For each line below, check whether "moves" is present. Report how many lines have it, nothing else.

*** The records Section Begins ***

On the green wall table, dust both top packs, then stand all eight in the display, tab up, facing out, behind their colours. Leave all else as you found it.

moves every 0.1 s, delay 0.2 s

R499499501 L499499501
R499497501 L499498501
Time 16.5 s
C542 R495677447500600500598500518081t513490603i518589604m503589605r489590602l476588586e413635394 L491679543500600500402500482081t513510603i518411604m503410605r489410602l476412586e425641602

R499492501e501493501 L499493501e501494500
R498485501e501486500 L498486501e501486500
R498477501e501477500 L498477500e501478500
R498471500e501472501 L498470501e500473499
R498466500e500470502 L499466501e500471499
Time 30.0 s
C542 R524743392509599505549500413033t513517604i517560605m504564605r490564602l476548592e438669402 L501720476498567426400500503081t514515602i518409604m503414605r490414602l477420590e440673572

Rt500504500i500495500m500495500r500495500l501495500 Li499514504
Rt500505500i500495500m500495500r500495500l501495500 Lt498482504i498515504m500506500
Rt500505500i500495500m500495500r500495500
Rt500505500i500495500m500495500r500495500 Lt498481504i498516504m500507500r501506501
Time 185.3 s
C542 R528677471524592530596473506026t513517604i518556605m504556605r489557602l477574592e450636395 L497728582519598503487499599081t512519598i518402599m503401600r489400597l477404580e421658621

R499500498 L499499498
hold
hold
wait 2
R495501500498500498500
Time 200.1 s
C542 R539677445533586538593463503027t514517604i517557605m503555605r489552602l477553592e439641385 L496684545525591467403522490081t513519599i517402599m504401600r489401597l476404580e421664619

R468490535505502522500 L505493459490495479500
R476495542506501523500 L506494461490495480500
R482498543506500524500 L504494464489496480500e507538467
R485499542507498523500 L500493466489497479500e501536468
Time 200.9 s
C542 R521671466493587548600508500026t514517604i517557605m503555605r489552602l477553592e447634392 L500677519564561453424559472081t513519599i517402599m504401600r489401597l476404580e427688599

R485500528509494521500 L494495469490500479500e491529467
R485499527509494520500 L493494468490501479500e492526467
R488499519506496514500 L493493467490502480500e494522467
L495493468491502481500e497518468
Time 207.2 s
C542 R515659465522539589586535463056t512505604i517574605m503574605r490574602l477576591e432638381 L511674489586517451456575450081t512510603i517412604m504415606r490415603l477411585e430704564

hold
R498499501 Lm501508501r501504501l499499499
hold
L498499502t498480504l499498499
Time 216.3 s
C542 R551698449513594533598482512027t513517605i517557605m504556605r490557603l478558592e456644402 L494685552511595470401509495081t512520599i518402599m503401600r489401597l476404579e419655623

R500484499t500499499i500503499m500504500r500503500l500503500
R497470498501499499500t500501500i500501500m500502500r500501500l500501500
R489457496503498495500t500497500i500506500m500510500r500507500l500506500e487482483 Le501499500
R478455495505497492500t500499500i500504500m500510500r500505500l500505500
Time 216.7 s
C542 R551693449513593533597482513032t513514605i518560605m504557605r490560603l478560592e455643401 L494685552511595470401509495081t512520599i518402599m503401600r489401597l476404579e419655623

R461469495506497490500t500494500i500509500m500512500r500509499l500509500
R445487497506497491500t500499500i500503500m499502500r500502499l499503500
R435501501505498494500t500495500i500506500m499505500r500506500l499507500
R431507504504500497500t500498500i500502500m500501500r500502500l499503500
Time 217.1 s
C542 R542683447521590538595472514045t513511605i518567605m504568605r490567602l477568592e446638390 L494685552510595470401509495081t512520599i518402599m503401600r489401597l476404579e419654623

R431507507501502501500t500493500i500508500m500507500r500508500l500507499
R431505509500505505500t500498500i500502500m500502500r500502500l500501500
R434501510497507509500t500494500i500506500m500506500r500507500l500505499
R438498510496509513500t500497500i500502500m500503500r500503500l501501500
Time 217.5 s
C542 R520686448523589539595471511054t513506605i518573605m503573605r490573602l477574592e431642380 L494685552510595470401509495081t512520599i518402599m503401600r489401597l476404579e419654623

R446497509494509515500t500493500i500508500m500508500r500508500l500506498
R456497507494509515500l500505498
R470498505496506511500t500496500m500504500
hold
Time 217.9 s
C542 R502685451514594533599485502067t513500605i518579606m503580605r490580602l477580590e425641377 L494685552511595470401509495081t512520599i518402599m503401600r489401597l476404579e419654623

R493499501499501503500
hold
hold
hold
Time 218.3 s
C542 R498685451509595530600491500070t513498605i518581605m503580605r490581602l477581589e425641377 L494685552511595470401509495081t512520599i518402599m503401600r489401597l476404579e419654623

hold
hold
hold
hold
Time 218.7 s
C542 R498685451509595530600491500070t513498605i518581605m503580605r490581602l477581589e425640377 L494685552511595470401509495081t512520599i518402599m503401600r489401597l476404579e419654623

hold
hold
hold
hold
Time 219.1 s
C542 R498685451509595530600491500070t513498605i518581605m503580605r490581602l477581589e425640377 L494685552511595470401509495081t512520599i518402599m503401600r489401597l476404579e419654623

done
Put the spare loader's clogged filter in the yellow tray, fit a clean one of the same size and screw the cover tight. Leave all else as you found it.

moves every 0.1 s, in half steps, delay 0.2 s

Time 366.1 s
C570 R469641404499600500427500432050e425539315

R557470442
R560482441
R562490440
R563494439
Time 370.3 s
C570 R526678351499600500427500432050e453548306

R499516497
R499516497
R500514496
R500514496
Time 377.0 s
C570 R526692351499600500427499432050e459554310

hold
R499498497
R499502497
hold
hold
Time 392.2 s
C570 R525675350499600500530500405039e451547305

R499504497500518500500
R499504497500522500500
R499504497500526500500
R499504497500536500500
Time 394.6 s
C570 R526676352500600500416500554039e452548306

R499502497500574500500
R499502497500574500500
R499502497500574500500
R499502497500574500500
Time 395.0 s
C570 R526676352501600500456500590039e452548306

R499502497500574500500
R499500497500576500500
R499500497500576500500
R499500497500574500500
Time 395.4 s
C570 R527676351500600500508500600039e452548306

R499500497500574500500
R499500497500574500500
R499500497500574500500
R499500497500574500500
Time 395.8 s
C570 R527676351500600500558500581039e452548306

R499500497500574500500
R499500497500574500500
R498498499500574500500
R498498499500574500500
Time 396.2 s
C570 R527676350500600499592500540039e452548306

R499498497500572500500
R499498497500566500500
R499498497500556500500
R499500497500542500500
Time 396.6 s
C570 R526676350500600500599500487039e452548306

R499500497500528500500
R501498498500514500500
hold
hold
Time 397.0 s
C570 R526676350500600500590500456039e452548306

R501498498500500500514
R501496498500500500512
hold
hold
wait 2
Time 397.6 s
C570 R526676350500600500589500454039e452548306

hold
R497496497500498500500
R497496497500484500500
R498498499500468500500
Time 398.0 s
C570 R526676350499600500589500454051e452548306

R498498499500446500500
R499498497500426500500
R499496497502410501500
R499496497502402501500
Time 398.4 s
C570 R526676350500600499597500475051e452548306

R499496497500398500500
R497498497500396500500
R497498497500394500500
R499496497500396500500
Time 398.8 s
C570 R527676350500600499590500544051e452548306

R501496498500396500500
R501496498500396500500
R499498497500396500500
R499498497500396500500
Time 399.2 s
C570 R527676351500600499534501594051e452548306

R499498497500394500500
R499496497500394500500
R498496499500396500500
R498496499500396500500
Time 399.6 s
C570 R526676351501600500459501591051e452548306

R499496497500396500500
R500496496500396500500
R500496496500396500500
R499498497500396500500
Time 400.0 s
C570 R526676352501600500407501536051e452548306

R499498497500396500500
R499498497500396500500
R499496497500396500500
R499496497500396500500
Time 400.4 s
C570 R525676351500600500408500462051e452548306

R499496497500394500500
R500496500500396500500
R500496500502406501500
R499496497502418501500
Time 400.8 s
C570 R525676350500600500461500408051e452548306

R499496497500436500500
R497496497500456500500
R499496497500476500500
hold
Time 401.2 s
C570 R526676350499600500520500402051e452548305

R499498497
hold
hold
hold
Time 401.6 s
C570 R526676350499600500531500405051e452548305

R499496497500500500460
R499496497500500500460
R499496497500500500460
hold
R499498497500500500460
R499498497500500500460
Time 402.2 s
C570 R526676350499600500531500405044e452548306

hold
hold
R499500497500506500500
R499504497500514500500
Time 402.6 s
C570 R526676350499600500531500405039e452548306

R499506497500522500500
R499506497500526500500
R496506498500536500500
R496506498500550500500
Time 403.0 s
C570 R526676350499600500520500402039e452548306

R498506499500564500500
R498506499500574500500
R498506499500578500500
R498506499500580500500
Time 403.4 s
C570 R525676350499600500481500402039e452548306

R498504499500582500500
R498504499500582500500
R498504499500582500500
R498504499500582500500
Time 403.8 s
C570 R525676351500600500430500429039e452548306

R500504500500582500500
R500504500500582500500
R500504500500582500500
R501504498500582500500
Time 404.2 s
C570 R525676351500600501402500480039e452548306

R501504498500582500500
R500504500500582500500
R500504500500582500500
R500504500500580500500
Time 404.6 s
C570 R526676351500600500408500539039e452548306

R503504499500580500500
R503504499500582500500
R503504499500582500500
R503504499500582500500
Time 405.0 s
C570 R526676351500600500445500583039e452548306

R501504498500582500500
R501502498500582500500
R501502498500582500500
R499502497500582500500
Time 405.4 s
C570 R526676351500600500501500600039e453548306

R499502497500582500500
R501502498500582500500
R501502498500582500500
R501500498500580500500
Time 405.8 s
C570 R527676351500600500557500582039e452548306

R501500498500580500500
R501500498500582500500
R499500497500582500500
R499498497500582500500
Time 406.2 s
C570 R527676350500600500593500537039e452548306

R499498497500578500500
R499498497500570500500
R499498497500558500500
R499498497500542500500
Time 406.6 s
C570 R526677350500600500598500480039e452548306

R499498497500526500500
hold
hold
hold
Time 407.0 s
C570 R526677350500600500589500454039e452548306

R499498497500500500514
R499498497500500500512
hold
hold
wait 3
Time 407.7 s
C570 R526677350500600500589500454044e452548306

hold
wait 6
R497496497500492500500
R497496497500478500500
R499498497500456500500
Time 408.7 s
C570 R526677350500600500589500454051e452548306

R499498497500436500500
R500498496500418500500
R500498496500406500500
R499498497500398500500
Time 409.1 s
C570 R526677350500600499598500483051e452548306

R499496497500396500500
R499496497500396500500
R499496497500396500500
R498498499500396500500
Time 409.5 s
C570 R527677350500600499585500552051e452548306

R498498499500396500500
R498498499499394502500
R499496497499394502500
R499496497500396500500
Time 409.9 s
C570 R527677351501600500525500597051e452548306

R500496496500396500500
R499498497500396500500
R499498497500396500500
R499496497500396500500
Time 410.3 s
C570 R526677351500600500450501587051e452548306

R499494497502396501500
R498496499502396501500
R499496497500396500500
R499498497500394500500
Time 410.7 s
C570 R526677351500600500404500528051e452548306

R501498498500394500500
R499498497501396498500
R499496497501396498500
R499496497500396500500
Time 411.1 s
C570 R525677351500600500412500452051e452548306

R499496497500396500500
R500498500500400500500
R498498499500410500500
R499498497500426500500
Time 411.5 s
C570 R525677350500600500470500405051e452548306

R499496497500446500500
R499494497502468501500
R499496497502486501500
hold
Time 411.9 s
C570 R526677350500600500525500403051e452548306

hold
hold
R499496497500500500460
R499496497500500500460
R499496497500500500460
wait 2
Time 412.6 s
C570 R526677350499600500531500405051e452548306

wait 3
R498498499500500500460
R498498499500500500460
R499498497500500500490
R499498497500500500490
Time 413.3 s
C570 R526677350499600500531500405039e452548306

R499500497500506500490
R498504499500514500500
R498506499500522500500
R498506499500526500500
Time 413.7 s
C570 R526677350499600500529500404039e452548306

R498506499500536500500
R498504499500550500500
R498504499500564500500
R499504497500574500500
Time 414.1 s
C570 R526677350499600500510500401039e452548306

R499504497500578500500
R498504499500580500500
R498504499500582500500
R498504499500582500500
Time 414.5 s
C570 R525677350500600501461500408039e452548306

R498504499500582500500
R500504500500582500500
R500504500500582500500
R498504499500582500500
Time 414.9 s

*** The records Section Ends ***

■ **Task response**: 2